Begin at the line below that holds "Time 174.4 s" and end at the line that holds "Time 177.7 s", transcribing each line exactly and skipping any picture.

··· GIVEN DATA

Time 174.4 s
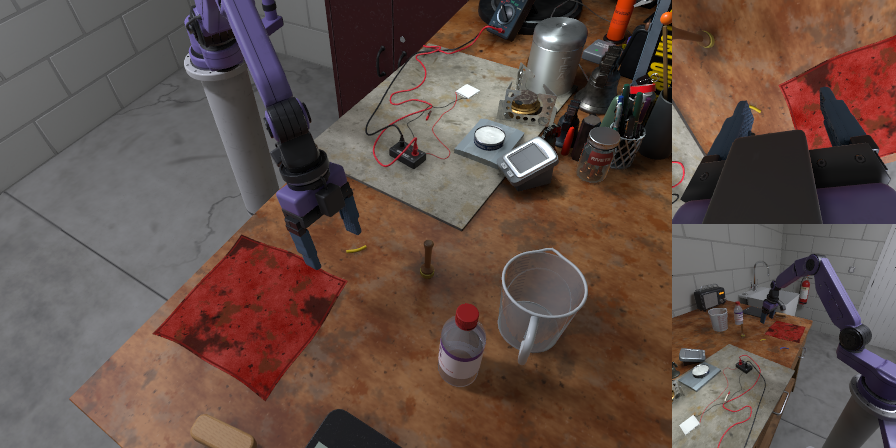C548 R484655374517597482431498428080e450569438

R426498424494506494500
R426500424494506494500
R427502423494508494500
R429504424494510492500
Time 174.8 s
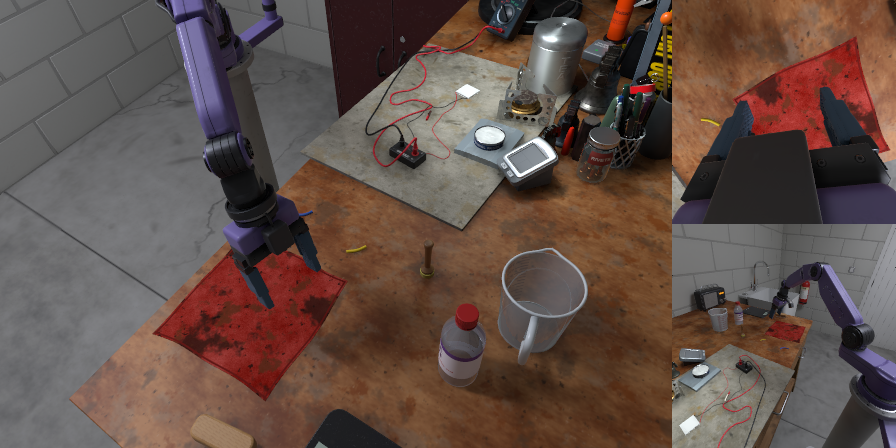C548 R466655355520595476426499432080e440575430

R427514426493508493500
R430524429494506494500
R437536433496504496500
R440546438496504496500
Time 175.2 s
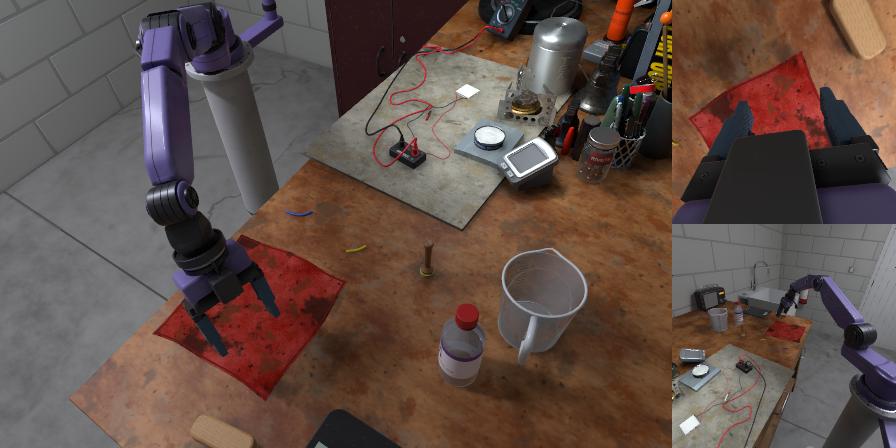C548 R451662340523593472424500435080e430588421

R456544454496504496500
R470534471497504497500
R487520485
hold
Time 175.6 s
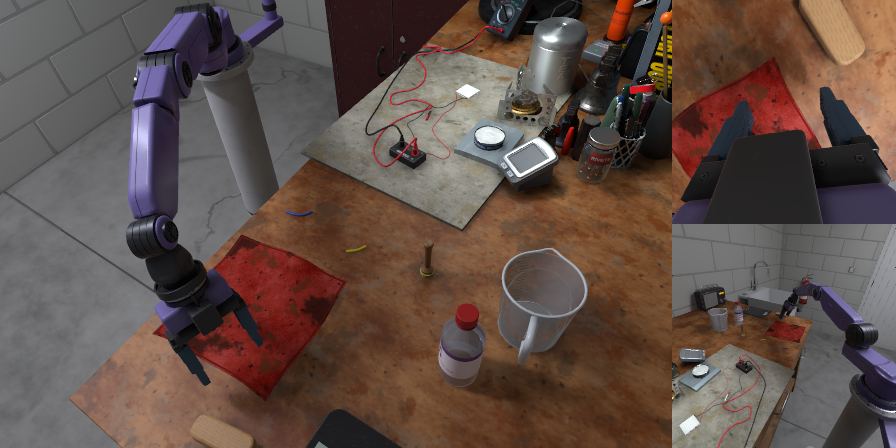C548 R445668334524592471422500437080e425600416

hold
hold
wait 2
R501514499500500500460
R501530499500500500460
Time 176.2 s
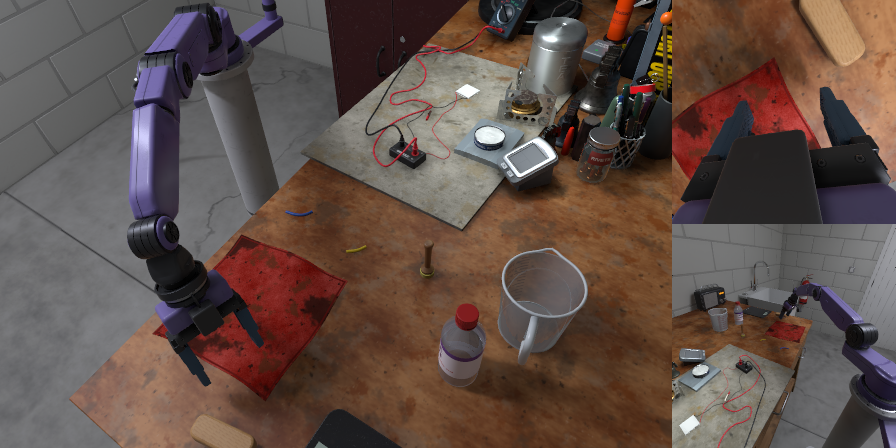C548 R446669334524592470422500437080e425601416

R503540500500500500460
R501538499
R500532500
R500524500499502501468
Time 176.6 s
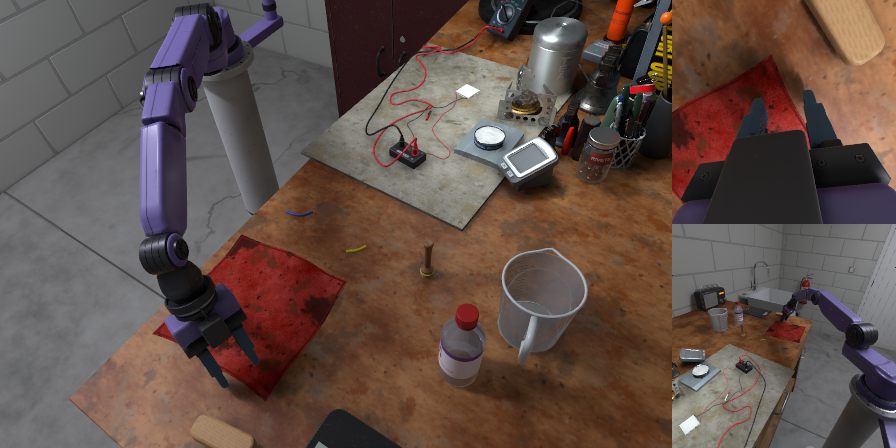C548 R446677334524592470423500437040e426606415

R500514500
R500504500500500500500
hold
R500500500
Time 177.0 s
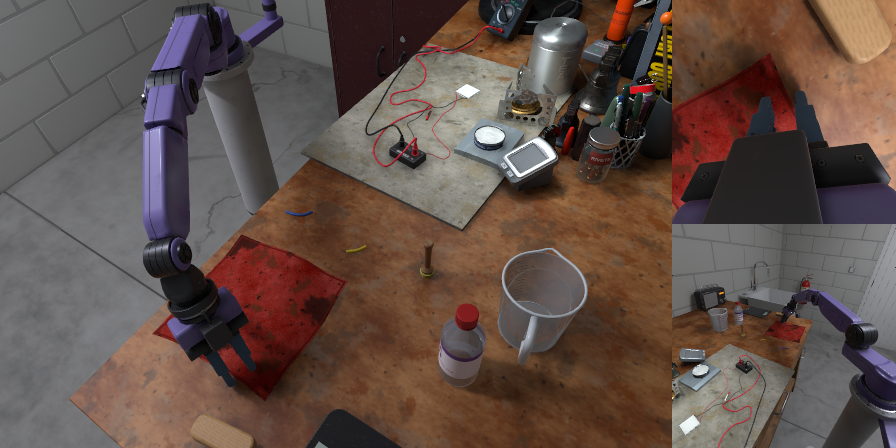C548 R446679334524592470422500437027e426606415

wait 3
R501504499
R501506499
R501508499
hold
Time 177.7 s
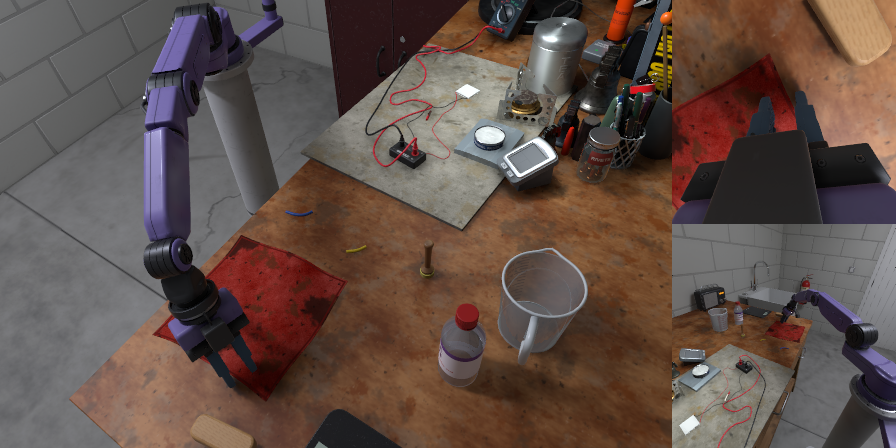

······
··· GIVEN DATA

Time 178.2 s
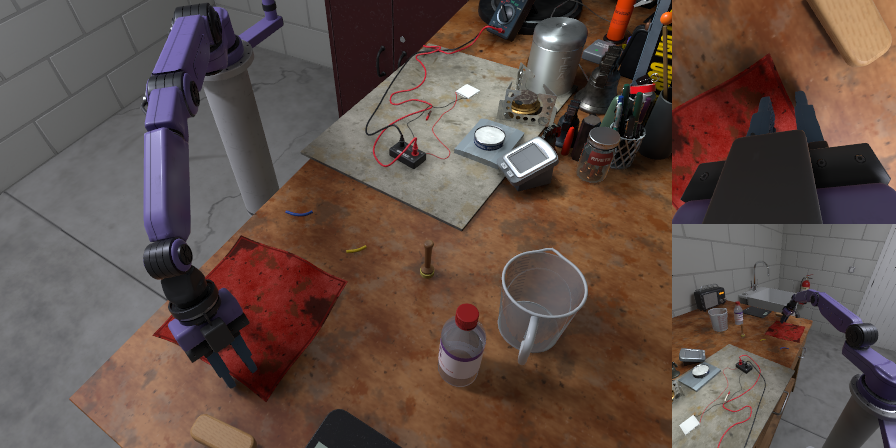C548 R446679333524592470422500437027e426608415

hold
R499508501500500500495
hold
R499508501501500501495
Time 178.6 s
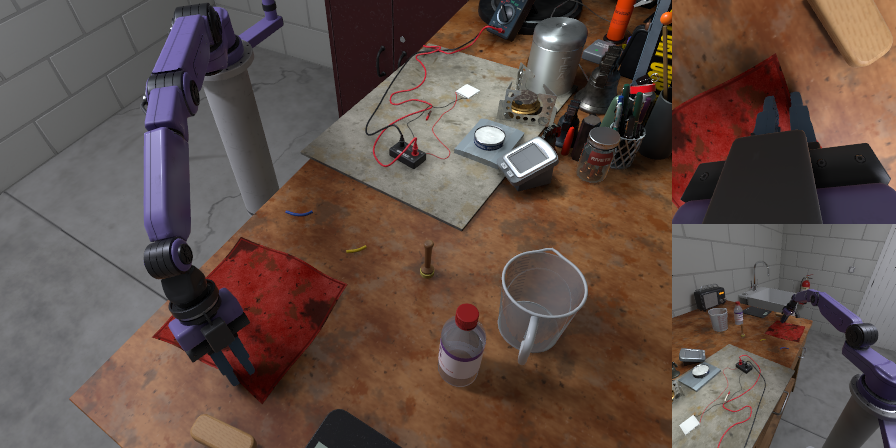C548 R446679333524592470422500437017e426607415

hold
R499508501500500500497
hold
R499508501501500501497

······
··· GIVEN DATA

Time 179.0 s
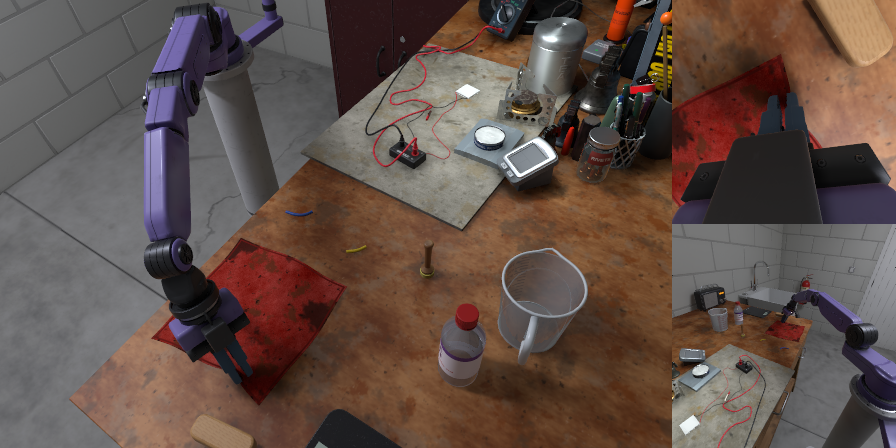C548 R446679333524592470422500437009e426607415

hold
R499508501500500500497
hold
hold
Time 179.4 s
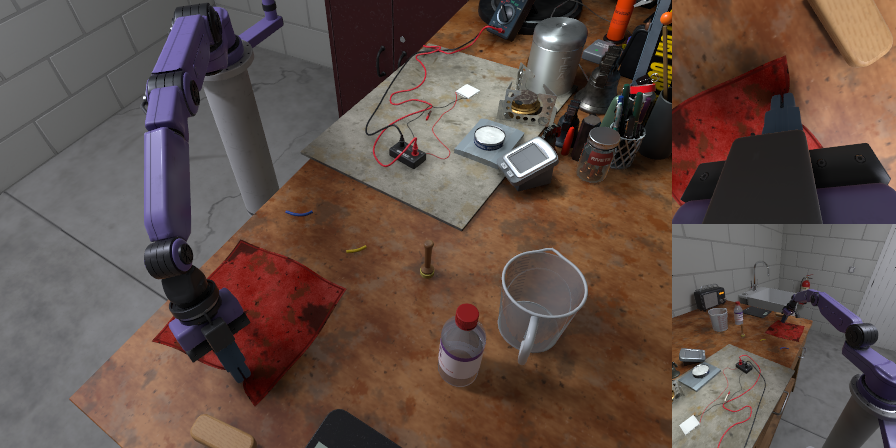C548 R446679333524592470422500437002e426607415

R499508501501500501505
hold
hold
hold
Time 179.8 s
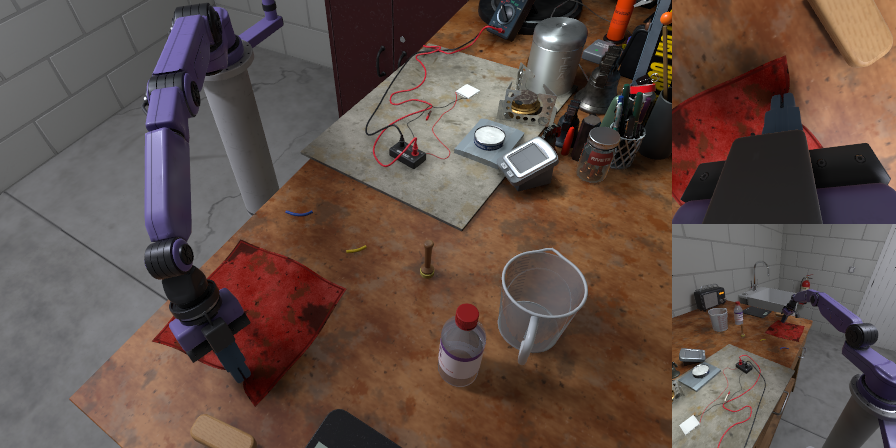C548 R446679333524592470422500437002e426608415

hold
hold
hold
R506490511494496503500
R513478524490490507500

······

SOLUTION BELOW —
Time 174.4 s
C548 R484655374517597482431498428080e450569438

R426498424494506494500
R426500424494506494500
R427502423494508494500
R429504424494510492500
Time 174.8 s
C548 R466655355520595476426499432080e440575430

R427514426493508493500
R430524429494506494500
R437536433496504496500
R440546438496504496500
Time 175.2 s
C548 R451662340523593472424500435080e430588421

R456544454496504496500
R470534471497504497500
R487520485
hold
Time 175.6 s
C548 R445668334524592471422500437080e425600416

hold
hold
wait 2
R501514499500500500460
R501530499500500500460
Time 176.2 s
C548 R446669334524592470422500437080e425601416

R503540500500500500460
R501538499
R500532500
R500524500499502501468
Time 176.6 s
C548 R446677334524592470423500437040e426606415

R500514500
R500504500500500500500
hold
R500500500
Time 177.0 s
C548 R446679334524592470422500437027e426606415

wait 3
R501504499
R501506499
R501508499
hold
Time 177.7 s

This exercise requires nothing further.